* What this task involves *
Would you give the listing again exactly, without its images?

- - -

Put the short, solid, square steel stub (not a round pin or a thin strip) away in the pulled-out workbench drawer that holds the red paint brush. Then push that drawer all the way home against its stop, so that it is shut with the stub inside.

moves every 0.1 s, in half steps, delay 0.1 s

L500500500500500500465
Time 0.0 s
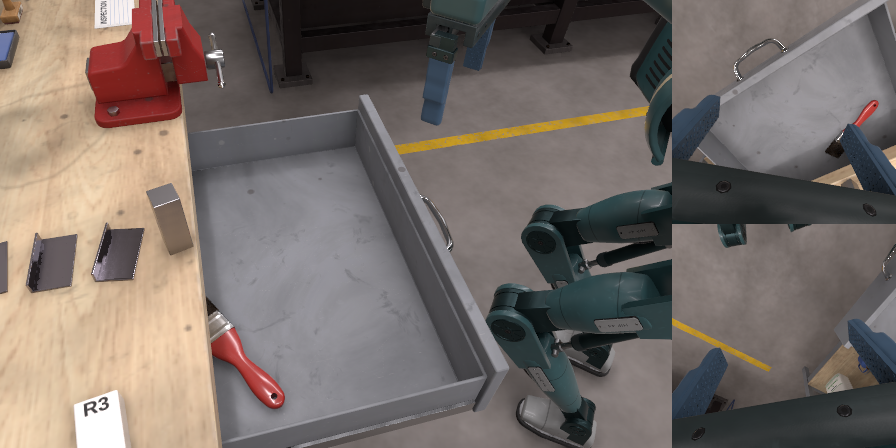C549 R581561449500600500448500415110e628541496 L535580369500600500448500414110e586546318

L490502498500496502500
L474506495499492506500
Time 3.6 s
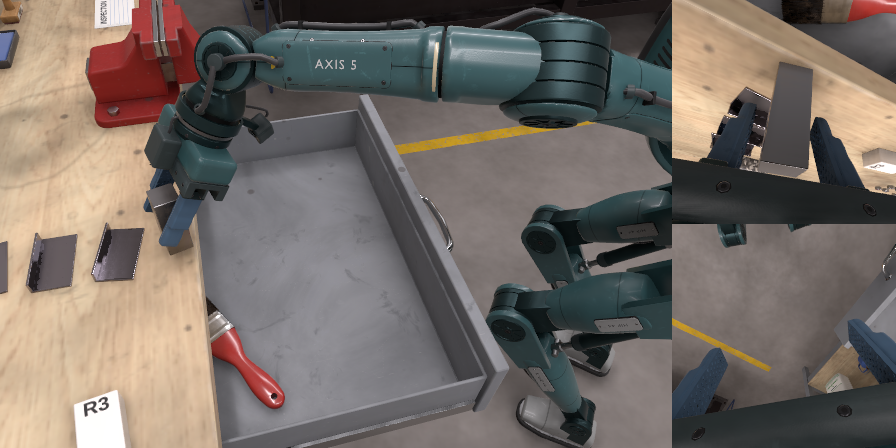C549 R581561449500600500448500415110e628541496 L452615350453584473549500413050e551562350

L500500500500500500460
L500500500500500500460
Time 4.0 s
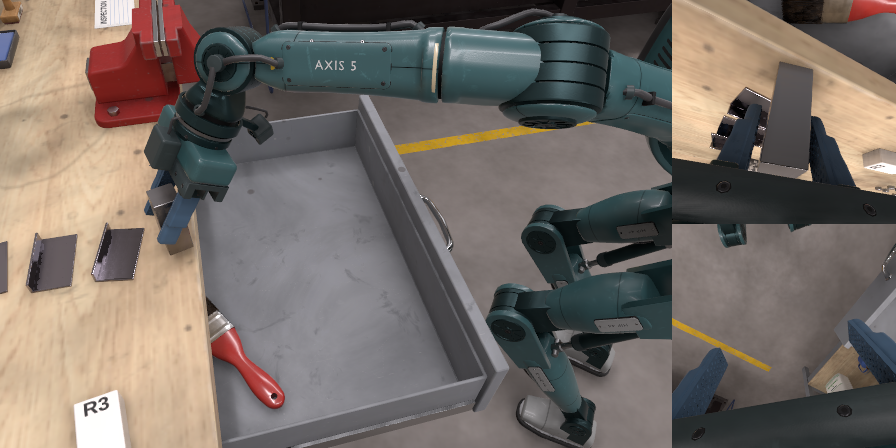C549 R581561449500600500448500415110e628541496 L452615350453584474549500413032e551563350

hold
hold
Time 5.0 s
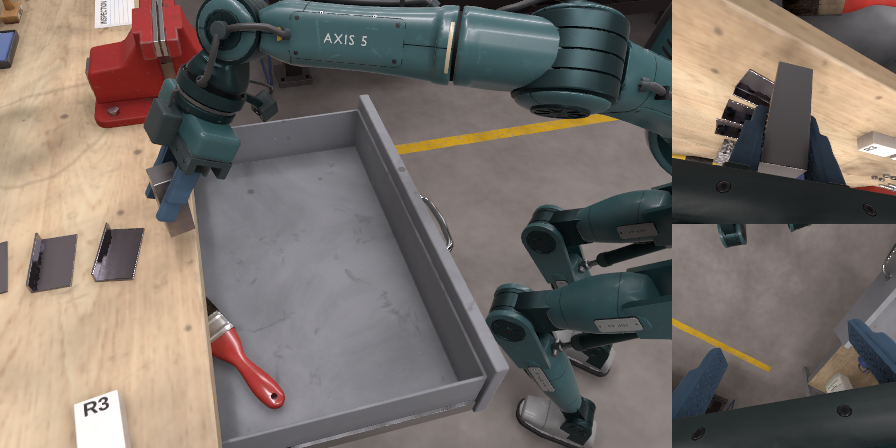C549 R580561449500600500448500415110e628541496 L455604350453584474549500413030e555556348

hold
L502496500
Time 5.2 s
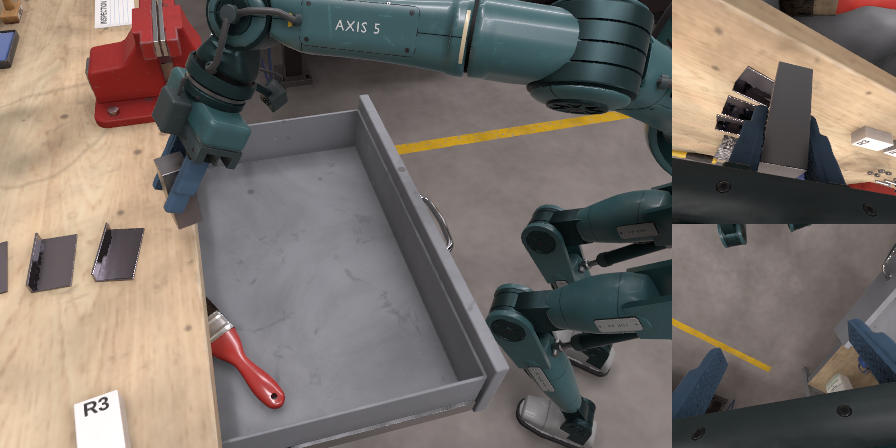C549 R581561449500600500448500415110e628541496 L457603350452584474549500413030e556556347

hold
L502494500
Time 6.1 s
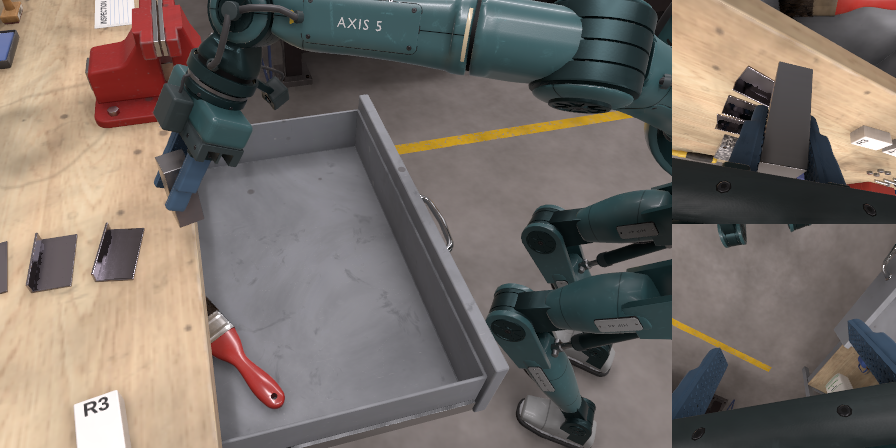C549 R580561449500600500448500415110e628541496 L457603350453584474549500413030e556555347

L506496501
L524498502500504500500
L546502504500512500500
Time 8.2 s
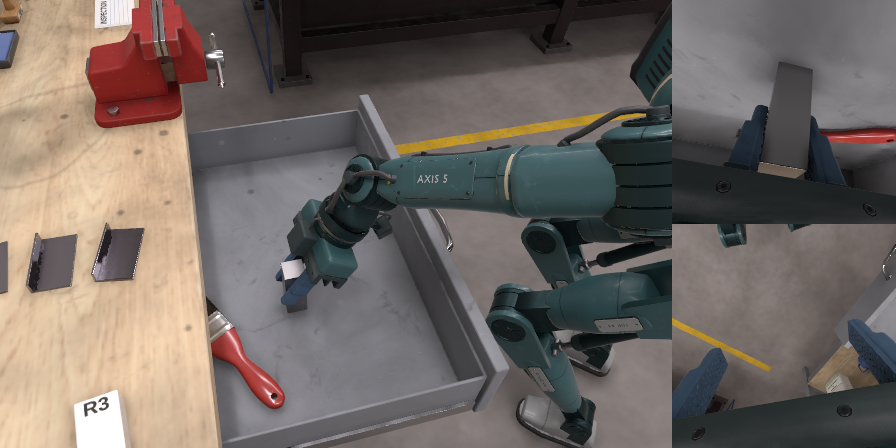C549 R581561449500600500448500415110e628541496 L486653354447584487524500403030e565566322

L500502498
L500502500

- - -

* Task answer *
Put the short, solid, square steel stub (not a round pin or a thin strip) away in the pulled-out workbench drawer that holds the red paint brush. Then push that drawer all the way home against its stop, so that it is shut with the stub inside.

moves every 0.1 s, in half steps, delay 0.1 s

L500500500500500500465
Time 0.0 s
C549 R581561449500600500448500415110e628541496 L535580369500600500448500414110e586546318

L490502498500496502500
L474506495499492506500
Time 3.6 s
C549 R581561449500600500448500415110e628541496 L452615350453584473549500413050e551562350

L500500500500500500460
L500500500500500500460
Time 4.0 s
C549 R581561449500600500448500415110e628541496 L452615350453584474549500413032e551563350

hold
hold
Time 5.0 s
C549 R580561449500600500448500415110e628541496 L455604350453584474549500413030e555556348

hold
L502496500
Time 5.2 s
C549 R581561449500600500448500415110e628541496 L457603350452584474549500413030e556556347

hold
L502494500
Time 6.1 s
C549 R580561449500600500448500415110e628541496 L457603350453584474549500413030e556555347

L506496501
L524498502500504500500
L546502504500512500500
Time 8.2 s
C549 R581561449500600500448500415110e628541496 L486653354447584487524500403030e565566322

L500502498
L500502500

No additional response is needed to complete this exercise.